Huggler reports witnesses to specific cases of
captured prisoners who have since disappeared. "Mr Ahmad Gul said he
handed over two ethnic Arab prisoners of war he helped to capture to some
Americans, presumably members of the CIA, who interrogated them on the
spot then took them away. There has been no word on them since."
Huggler tried to investigate further the claim of a massacre, but
"the Americans have sealed off the entire airport site, making it
impossible to reach the alleged grave." The allegations of a massacre came
as Amnesty International renewed its call for an inquiry into the killing
of hundreds of Taliban prisoners in the northern Afghan city of
Mazar-e-Sharif.
"By blocking an inquiry," says Amnesty, "the UK
government and others are adding to a suspicion that something seriously
untoward took place." Hundreds of prisoners were killed in the incident,
when US bombers were called in to support Northern Alliance forces. They
wanted to stamp out a rebellion by the prisoners, who feared they were
going to be executed.
Channel 4 News last week showed new
video footage which underlined British forces' involvement in the Mazar
massacre. It showed British troops firing machine-guns at targets in the
fort, and one British sniper shooting at targets indicated by a Northern
Alliance fighter.
Patients pile up in hospital
THE GLINT in the sand caught seven year old Ali
Mohammed's eye. He picked up the shiny metallic object to show it to his
brother and sister. But when he hit his new-found toy with a rock, it
exploded, blowing his hand off, ripping his brother's leg apart, and
tearing a hole in his sister's abdomen.
That is what Ali Mohammed
said, according to the Reuters news agency. The three children now lie in
the Chinese Hospital in Kandahar. In what passes for an emergency room
nurses change the dressing over the bloody stump where Ali's hand used to
be, and fumble to find a vein to inject his sister, four year old Gul
Bibi, with painkillers. The children's chances of survival are slim.

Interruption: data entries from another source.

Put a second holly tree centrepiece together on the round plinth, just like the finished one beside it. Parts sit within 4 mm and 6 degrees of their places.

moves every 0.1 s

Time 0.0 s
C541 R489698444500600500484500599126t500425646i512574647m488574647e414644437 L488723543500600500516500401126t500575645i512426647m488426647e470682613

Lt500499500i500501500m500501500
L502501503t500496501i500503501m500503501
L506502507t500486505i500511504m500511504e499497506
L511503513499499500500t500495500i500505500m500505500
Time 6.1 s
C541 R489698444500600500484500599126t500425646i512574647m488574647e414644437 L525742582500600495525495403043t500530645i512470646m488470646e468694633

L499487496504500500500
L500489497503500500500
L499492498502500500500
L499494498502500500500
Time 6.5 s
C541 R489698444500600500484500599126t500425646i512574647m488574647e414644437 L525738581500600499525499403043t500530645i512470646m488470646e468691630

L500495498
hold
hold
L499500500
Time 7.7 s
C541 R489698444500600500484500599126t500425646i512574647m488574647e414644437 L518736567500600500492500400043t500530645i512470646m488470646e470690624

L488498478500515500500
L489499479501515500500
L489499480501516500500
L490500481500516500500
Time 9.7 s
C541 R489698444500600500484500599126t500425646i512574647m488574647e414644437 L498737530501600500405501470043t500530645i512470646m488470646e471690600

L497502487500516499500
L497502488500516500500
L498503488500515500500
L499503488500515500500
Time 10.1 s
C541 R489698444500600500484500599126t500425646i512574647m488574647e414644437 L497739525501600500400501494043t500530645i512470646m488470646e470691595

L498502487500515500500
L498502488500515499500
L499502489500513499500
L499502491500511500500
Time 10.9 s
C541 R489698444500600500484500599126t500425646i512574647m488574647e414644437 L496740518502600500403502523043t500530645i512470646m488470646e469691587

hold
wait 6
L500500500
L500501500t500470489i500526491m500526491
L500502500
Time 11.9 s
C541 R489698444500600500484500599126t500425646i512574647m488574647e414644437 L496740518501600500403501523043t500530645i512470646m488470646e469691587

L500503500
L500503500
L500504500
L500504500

The hospital, one of Kandahar's best, lacks proper equipment and
medicine to treat the 60-70 patients who arrive every week with injuries
from bombings and gunshot wounds.
The US military has dropped
thousands of the BLU-97 cluster bombs, made by the Aerojet and Honeywell
multinationals in Afghanistan. The bombs scatter 202 bright yellow
bomblets across an area. Those that
don't explode are left lying like
landmines.
United Nations mine clearing officials in Afghanistan
estimate that up to 30 percent of the bomblets have not exploded and are
scattered around. Yet Tony Blair and his international development
secretary Clare Short defend the use of these cluster bombs.
Deadly prison
THE RED Cross is
investigating reports that captured Taliban soldiers were suffocated to
death in shipping containers in northern Afghanistan. The Red Cross is
interviewing some of the 3,000 prisoners being held at the Shibarghan
detention centre.
The New York Times reported Northern Alliance
commander General Jurabek in charge of the Shibarghan centre saying that
43 prisoners suffocated while being held in a container.